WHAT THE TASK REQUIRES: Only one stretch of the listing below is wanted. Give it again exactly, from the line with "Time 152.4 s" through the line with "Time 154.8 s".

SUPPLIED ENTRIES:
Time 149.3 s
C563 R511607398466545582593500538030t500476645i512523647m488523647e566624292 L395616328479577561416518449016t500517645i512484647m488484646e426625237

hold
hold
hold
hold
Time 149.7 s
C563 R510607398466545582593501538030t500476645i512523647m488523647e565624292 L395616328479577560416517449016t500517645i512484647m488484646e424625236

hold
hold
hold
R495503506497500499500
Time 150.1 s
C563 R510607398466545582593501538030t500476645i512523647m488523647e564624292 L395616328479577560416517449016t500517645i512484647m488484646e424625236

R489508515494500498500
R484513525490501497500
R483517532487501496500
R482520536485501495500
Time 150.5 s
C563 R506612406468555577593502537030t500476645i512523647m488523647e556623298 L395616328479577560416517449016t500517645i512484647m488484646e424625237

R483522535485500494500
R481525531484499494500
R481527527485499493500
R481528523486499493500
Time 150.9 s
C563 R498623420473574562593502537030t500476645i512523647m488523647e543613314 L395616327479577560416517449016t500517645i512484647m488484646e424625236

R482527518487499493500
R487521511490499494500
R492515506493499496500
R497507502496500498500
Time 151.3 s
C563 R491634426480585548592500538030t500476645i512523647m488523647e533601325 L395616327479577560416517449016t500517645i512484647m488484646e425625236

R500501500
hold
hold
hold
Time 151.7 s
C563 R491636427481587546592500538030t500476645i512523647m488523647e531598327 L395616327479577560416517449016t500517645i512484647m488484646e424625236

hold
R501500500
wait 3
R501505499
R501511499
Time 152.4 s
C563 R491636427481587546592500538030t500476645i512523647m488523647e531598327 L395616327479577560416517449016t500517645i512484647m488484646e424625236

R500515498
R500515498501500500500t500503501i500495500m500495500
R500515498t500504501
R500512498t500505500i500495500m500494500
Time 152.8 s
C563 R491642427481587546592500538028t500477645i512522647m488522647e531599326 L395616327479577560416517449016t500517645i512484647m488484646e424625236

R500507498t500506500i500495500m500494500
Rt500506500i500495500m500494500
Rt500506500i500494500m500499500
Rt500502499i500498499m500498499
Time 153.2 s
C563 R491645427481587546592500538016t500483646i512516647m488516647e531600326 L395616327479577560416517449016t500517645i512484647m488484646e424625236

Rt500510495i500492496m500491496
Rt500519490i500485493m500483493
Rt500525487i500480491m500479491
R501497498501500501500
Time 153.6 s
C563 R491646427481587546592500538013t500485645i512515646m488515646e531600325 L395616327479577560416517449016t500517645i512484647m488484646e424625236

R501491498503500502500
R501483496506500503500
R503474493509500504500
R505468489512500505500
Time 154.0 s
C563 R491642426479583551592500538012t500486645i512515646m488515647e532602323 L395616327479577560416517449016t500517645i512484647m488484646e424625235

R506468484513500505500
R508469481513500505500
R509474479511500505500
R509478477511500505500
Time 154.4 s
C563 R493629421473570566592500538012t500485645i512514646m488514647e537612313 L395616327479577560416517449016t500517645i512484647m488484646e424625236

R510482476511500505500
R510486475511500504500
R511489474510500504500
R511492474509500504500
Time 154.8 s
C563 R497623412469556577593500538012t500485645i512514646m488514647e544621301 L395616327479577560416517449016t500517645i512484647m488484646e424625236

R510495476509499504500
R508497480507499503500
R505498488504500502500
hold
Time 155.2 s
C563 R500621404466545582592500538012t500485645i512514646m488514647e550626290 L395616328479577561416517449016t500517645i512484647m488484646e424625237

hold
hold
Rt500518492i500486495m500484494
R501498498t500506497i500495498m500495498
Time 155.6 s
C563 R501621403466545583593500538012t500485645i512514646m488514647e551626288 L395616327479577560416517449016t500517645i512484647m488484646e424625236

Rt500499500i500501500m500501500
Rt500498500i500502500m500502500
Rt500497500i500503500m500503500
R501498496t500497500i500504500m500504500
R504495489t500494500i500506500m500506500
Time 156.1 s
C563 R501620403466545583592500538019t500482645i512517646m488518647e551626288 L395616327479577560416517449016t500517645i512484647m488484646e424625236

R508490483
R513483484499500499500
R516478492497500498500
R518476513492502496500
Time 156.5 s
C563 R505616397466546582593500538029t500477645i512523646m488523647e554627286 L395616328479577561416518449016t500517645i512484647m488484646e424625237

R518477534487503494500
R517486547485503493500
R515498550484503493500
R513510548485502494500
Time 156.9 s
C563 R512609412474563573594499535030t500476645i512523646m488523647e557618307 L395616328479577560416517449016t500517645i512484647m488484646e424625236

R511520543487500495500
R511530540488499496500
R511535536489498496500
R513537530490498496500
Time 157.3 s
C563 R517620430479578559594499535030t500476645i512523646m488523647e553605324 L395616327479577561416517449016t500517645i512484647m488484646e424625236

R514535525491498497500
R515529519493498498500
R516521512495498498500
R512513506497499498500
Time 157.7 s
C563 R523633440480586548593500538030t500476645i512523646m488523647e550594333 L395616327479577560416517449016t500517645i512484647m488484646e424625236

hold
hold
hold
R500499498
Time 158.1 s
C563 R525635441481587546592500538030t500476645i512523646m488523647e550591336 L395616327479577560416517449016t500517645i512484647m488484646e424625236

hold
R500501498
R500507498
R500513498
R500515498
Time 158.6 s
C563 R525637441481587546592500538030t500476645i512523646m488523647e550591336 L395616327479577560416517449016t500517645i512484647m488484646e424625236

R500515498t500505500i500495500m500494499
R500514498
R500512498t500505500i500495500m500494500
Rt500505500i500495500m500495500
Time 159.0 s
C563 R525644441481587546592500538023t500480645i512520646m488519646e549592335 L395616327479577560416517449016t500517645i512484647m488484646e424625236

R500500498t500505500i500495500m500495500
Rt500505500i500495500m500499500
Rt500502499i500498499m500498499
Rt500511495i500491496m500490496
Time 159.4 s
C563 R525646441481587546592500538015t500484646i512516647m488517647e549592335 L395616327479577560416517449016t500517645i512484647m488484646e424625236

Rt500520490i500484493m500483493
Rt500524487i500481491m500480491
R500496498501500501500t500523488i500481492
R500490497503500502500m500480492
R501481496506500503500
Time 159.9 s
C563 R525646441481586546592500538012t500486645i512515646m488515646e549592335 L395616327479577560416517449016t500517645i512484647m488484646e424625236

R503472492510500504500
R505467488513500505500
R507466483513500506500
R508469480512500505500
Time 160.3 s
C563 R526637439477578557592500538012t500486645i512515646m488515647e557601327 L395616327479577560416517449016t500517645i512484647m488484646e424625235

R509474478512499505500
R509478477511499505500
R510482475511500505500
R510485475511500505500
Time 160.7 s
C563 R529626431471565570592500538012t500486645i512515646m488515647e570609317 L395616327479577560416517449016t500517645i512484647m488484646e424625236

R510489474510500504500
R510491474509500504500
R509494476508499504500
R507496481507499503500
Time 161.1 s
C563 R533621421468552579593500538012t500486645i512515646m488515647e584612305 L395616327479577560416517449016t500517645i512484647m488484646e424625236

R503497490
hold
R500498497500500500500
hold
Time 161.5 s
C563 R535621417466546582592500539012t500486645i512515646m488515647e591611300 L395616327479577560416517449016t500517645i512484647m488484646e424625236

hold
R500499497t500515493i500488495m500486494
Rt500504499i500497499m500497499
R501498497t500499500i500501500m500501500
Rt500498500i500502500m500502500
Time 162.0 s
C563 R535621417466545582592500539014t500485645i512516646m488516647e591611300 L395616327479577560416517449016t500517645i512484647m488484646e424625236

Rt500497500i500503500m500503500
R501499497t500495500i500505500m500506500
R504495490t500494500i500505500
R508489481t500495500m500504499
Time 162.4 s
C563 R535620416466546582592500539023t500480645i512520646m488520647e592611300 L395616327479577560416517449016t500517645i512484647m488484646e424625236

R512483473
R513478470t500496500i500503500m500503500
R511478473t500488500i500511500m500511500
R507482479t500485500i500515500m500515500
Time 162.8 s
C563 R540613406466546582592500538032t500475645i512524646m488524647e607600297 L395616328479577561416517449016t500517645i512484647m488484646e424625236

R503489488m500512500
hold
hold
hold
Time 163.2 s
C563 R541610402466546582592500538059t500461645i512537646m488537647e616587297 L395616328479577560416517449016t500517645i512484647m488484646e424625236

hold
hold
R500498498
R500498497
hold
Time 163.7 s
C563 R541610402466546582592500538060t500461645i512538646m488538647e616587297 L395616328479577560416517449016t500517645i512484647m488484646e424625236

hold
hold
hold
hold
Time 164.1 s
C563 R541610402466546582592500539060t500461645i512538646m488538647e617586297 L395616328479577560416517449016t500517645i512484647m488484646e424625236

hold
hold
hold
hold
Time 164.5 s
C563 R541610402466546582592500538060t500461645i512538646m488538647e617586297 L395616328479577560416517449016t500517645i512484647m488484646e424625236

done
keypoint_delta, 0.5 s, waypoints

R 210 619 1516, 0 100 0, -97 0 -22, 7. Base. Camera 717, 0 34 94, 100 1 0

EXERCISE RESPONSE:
Time 152.4 s
C563 R491636427481587546592500538030t500476645i512523647m488523647e531598327 L395616327479577560416517449016t500517645i512484647m488484646e424625236

R500515498
R500515498501500500500t500503501i500495500m500495500
R500515498t500504501
R500512498t500505500i500495500m500494500
Time 152.8 s
C563 R491642427481587546592500538028t500477645i512522647m488522647e531599326 L395616327479577560416517449016t500517645i512484647m488484646e424625236

R500507498t500506500i500495500m500494500
Rt500506500i500495500m500494500
Rt500506500i500494500m500499500
Rt500502499i500498499m500498499
Time 153.2 s
C563 R491645427481587546592500538016t500483646i512516647m488516647e531600326 L395616327479577560416517449016t500517645i512484647m488484646e424625236

Rt500510495i500492496m500491496
Rt500519490i500485493m500483493
Rt500525487i500480491m500479491
R501497498501500501500
Time 153.6 s
C563 R491646427481587546592500538013t500485645i512515646m488515646e531600325 L395616327479577560416517449016t500517645i512484647m488484646e424625236

R501491498503500502500
R501483496506500503500
R503474493509500504500
R505468489512500505500
Time 154.0 s
C563 R491642426479583551592500538012t500486645i512515646m488515647e532602323 L395616327479577560416517449016t500517645i512484647m488484646e424625235

R506468484513500505500
R508469481513500505500
R509474479511500505500
R509478477511500505500
Time 154.4 s
C563 R493629421473570566592500538012t500485645i512514646m488514647e537612313 L395616327479577560416517449016t500517645i512484647m488484646e424625236

R510482476511500505500
R510486475511500504500
R511489474510500504500
R511492474509500504500
Time 154.8 s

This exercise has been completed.